Imagine two computers communicating over a network. One of them wants to send an integer to the other, and the program represents the integer as an int. Well the receiving computer could have a different idea of how big an int is. Maybe the sender puts four bytes onto the network, but the receiver waits forever because it wants eight bytes. Alternatively, maybe the sender delivers eight bytes, the first four of which are incorrectly used as the integer, and the next four remain in the queue to be incorrectly used for the next value required.

The same problem can occur with files, too. Imagine that my app writes an int to disk. My customer then upgrades their computer, and my same app running on a different architecture tries to read the int back in. Does it get the same value? I’ve even seen this problem with two processes on the same computer, where one was a 64-bit kernel talking to a 32-bit user process. [N.B. a related problem is that every process needs to agree on which byte goes where in multi-byte integers; a problem not considered here].

Clearly there’s a need for integer types that are of a stable size, guaranteed to remain the same whatever architecture the software is running on. The inttypes.h or stdint.h headers, introduced in C99 (so well over a decade ago), provide these (and more). If the target environment is capable of providing an integer type that uses exactly eight bits, you can access that as int8_t (uint8_t for unsigned integers). Whether or not this is available, the smallest type that holds at least eight bits is called int_least8_t. The integer type that holds at least eight bits and is fastest for the computer to handle can also be used, as int_fast8_t. Standard implementations should provide these types for 8, 16, 32 or 64 bit integers, and may provide types for other sizes too.

The point of all of this is that while there are guaranteed-size integer types available, anything that isn’t obviously of a specific size should be treated as if it’s of unknown size. Take, for example, NSInteger. It and the unsigned NSUInteger type were introduced by Apple to provide source code compatibility between 32 and 64-bit Cocoa API code, while also expanding the values used and returned by the API on wider platforms.

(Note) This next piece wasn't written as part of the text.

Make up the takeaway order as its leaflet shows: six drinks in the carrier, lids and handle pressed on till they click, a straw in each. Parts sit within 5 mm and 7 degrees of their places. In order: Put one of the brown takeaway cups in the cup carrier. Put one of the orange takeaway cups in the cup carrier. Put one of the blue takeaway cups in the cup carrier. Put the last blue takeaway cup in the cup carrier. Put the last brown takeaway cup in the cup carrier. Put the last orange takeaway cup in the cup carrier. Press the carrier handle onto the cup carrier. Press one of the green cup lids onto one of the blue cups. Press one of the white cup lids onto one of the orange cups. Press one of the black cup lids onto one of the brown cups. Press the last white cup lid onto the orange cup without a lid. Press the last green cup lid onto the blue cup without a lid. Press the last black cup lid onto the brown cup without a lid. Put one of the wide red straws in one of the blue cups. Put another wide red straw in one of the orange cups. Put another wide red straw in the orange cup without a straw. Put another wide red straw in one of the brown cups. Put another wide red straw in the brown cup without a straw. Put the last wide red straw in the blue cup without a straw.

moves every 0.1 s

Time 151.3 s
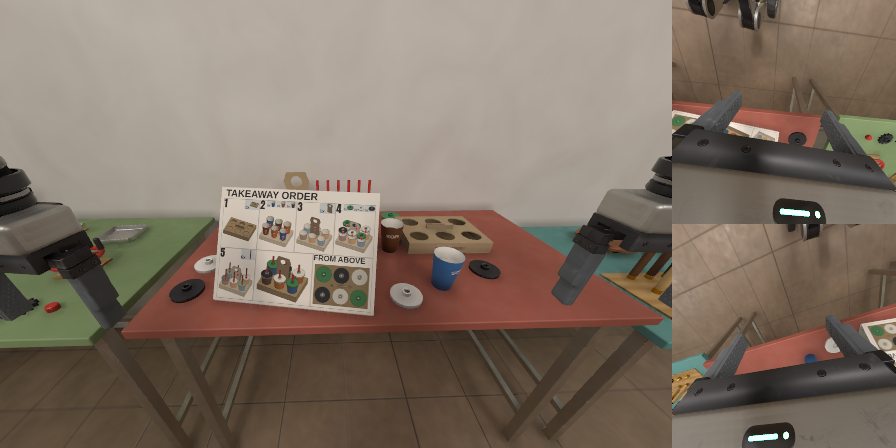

This could have been done by keeping the API as it was, and changing the size of int on 64-bit Cocoa from 4 bytes to 8. This would’ve been a poor choice, because plenty of code that assumes (wrongly) that sizeof(int)==4 would have broken. Most other 64-bit environments provide eight byte longs and pointers and four-byte ints, and Apple chose to follow suit for better compatibility.

Instead, NSInteger’s underlying type depends on the architecture you’re compiling for. Currently, all Apple’s 32-bit platforms define it as int, and the 64-bit platforms define it as long. The end result is that while an NSInteger is guaranteed to be big enough to hold the length of an NSArray or an NSString, it isn’t guaranteed to be the same size as someone else’s NSInteger. Some compatibility issues still remain, and failing to deal with them can lead to some subtle bugs that only manifest themselves in particular situations.